Background: The LBC-Net (Local Balance with Calibration by Neural Networks) - a novel deep learning method for nonparametric propensity score (PS) estimation - ensures optimal covariate balance (Peng M., 2024). By leveraging local balance and calibration, LBC-Net minimizes model misspecification, and demonstrates as one of best PS methods in large samples. Evaluating the performance of LBC-Net on small samples is particularly important because many real-world datasets to support clinical oncology development are limited in size. Understanding how well the method performs under these conditions can guide its application in practice.
Objectives: To evaluate the performance of the LBC-Net in small samples.
Methods: Case studies were conducted using simulations and various real-world data. For simulations, cohorts from 100 to 5000 subjects were created and analyzed using various PS methods: LBC-Net, logistic regression, covariate balancing PS (CBPS), binary cross-entropy (BCE), and Twang (GBM, XGBoost, and Legacy versions). Performance of different PS models was evaluated using Global and Local Standard Mean Differences (GSD and LSD), bias, Root Mean Square Error (RMSE), and empirical variance of the estimated Average Treatment Effect (ATE). Models were implemented using PyTorch and R with 3-layer feedforward neural network, pretrained with a variational autoencoder with Monte Carlo iterations and 20,000 training epochs.
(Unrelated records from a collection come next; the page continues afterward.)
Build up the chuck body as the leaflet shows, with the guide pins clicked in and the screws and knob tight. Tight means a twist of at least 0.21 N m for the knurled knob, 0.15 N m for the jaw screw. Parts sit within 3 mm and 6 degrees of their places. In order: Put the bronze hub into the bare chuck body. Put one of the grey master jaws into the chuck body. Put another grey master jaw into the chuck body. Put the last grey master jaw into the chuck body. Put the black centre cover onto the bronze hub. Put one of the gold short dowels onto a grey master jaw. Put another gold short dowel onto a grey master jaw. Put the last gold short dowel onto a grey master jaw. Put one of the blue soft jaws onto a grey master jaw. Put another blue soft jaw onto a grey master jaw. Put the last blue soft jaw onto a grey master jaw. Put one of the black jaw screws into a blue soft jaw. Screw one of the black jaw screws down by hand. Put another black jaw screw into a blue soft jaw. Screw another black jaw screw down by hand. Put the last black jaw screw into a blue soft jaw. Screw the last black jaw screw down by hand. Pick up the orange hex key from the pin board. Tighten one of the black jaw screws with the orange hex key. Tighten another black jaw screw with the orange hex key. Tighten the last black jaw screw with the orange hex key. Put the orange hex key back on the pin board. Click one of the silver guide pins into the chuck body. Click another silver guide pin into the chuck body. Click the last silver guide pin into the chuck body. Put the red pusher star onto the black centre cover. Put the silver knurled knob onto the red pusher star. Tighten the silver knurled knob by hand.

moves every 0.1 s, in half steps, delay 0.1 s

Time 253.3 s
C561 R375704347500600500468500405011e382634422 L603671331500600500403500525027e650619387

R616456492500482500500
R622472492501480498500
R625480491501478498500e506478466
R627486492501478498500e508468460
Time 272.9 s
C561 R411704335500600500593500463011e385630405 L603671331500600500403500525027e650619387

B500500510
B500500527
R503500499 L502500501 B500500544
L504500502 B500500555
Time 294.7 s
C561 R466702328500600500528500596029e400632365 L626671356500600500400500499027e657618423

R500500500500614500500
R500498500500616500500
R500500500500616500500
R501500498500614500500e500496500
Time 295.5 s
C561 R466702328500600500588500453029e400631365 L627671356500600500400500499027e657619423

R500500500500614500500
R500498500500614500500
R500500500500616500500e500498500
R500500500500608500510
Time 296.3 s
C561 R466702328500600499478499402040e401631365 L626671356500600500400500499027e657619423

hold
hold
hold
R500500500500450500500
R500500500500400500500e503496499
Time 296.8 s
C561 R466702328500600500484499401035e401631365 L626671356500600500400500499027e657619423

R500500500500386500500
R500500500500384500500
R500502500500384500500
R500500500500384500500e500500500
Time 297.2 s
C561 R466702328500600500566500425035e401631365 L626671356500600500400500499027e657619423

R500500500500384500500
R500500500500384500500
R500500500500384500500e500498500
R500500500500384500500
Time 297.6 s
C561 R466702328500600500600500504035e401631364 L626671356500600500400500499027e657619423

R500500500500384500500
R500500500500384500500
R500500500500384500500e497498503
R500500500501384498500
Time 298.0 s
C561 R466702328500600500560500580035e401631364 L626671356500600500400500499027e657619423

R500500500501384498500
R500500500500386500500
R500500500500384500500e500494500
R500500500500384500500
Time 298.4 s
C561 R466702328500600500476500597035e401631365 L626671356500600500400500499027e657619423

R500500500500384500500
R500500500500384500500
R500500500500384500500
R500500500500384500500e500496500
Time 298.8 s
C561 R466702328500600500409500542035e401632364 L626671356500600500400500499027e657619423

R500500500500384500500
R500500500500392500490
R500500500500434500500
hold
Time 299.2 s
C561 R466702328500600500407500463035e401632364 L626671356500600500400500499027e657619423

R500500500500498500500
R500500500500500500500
Results: LBC-Net performed best in large cohorts (5000 and 1000 subjects), achieving superior covariate balance. In small samples of 250 and 200 subjects, it still performed quite well. In 250 samples for correctly specified model, LBC-Net performed best with lowest bias (0.0503%), RMSE (2.1483) and variance (4.6513); however, for mis-specified model, LBC-Net performed close to CBPS and BCE. LBC-Net struggled with sample sizes < 200 patients. Two real-world case studies with sample sizes of 996 and 209 patients showed efficiency of LBC-Net method in ATE estimation with smallest standard errors of 0.022 and 0.063, respectively, among all study methods from nonparametric bootstrap sampling.
Conclusions: LBC-Net consistently outperformed traditional methods in terms of covariate balance and bias reduction in large samples. Its performance, however, diminished in sample samples, suggesting the need for at least 200 subjects for optimal results. LBC-Net proved effective, providing robust treatment effect estimates.